My Grammy passed away the day before Thanksgiving. She had been suffering from dementia for years and finally her time was up.
I had seen her less than 2 weeks before. My dad heard she wasn’t doing well, and we made a point of visiting her. She was awake, dressed, and in her wheelchair, something that the employees where she lived said hadn’t happened in weeks. She sat with us in a quiet reading room while my parents, my uncle, and I chatted. We didn’t expect her to join in, but we had learned she liked to be around us.
Every time she looked at us in the eye, an enormous grin spread over her face. Previous visits had been touch and go; I was never sure if she’d know who I was. But this day, she knew us. We made a point of telling her some stories about things we were grateful for her doing, like cooking us family dinners every week for years. The only time she spoke was when we reminded her that my Grampy always helped with the dishes.
“Always,” she squeaked.
Then, a few minutes later, she looked at me and gave me the same big smile, but then this mischievous twinkle came into her eye and she winked at me, the way she always used to when I was a kid.
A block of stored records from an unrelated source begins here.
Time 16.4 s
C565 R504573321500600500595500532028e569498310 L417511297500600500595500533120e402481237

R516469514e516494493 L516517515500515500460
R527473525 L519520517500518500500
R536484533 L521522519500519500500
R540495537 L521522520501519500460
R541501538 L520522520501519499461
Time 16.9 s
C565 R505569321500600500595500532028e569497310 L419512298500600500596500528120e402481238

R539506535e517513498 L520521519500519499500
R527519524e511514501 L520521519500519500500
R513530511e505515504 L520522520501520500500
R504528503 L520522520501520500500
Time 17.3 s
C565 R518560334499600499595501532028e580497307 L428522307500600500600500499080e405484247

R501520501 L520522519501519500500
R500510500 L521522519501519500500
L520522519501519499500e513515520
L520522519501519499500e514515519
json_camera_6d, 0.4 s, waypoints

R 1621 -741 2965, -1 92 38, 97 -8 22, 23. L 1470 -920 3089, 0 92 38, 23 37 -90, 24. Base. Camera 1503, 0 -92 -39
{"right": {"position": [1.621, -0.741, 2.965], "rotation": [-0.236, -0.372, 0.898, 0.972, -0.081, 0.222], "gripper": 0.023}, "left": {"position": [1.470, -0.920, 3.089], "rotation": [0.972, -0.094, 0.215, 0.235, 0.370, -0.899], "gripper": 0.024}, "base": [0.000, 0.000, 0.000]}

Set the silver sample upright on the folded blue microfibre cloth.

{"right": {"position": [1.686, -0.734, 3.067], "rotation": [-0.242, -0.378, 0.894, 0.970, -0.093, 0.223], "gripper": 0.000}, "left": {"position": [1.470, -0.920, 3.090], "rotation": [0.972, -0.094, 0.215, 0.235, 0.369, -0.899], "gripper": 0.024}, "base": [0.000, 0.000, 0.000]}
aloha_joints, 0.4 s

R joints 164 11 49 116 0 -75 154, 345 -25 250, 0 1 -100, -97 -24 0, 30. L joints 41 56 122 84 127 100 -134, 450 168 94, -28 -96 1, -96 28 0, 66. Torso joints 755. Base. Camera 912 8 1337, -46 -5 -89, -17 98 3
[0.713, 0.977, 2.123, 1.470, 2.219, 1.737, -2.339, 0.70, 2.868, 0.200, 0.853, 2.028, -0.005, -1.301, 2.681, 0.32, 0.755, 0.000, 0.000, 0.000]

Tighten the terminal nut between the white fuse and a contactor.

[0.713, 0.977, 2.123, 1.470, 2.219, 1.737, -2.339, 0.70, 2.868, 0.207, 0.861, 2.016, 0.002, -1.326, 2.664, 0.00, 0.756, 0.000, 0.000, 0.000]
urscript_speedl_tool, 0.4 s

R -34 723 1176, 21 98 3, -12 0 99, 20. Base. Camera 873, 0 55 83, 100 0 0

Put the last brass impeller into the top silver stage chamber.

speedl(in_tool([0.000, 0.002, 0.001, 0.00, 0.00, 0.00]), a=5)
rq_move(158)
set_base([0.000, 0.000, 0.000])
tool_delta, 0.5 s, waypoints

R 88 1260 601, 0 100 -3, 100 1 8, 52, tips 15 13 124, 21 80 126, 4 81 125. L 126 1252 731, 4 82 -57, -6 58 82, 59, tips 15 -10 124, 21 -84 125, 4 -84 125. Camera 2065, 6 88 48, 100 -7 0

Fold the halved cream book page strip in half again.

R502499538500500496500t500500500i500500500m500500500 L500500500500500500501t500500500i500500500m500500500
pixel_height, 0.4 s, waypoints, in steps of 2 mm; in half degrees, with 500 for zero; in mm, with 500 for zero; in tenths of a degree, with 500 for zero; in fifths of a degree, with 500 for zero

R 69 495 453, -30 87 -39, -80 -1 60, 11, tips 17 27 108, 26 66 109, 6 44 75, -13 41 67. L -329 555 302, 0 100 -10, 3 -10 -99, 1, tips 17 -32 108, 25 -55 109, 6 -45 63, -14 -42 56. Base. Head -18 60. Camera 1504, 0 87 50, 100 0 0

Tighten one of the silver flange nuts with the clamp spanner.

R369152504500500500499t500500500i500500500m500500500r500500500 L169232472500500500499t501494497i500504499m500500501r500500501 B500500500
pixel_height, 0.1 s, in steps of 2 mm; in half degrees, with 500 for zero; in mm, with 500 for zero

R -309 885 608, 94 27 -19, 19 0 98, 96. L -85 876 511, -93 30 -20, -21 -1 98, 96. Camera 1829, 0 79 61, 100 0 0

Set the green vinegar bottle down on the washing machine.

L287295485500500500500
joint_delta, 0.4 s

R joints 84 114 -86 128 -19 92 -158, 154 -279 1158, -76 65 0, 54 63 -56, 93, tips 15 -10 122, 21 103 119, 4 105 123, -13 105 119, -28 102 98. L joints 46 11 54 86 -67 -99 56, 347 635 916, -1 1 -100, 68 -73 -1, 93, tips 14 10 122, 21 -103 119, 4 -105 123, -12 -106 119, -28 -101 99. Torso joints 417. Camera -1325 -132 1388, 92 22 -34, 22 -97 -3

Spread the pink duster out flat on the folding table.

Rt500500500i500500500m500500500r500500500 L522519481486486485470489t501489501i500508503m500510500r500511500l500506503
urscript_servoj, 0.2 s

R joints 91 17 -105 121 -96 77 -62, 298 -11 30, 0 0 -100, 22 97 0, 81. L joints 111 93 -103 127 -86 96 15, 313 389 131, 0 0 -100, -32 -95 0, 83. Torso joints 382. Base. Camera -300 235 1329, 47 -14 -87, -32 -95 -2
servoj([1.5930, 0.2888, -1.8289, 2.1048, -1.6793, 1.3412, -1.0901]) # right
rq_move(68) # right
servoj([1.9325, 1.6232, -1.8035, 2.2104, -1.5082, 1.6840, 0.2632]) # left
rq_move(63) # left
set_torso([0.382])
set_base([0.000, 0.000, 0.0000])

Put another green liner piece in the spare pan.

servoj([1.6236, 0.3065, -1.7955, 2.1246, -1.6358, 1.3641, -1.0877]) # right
I had to hold back tears while plastering a big smile on my face.
I leaned over her and kissed her cheek and gave her a small hug when we left, and I wondered if it would be the last time I saw her.
My dad called with the sad news the day before Thanksgiving, and we celebrated the holiday with her in mind – grateful for all she’d done for her family over the years.
As her memorial service approached, Sherpa told me that he thought he’d like to try making Grammy’s oatmeal lace cookies to bring along. I had mentioned them to him but was SO touched that he even thought of it.
He made the batch with my supervision, and I thought I would hold off on trying one until the service. He brought one up to me as I was doing some work.
“Here, this one broke…” he said, with air quotes. He left me with the cookie and I burst into tears the instant I bit into it. It was a perfect memory of my Grammy. I realized then that I hadn’t had one of those cookies since 1994 when my grandparents moved into the “old-folks home,” as Grammy put it, and she stopped baking. This cookie was like Marcel Proust’s madeleine, transporting me directly back to my childhood.
The day of the memorial came and my dad offered me a slot at the mic to say something about Grammy. I wanted to, and I wrote something. I tried to keep it simple and short so that I wouldn’t cry, but that effort was FUTILE. I couldn’t shut off the water works, especially not when I was speaking. There were just a few friends of hers there, and when I got up, I heard, “Oh, it’s the granddaughter.” That really did it for me. Here’s what I said for Grammy, and it will be much better understood here than when I read it then:
I’d like to say that I’m very grateful for all the happy childhood memories Grammy made for me. She was a very loving grandmother. She made excellent dinners for our family every Friday night for years and years, and she hosted many holidays at their home. During the weekends I’d spend with her and Grampy, she’d spoil me with shopping trips and breakfast in bed, especially during visits with my aunt. She had a closet full of bath toys and an office full of art supplies for me. She put a lot of love into her family and I won’t forget that.
My dad and uncle gave very nice eulogies, reminding us all of her love for all creatures great and small. Dad told the story of their time in Oxford, MS, living with William Faulkner as a neighbor. Faulkner heard they were moving up to PA, and although he did not interact with the locals, he saw Grammy and the kids on the street, swept his hat down in front of him, and said, “Good evening, Mrs. Ford.”
Sherpa’s cookies really won the crowd over at the reception. It was amazing to have Grammy’s lace cookies – which are difficult to make and even harder to keep from breaking – to share among the people who loved her.
I’ll close this post the way Dad closed his eulogy: “Goodnight, Mrs. Ford.”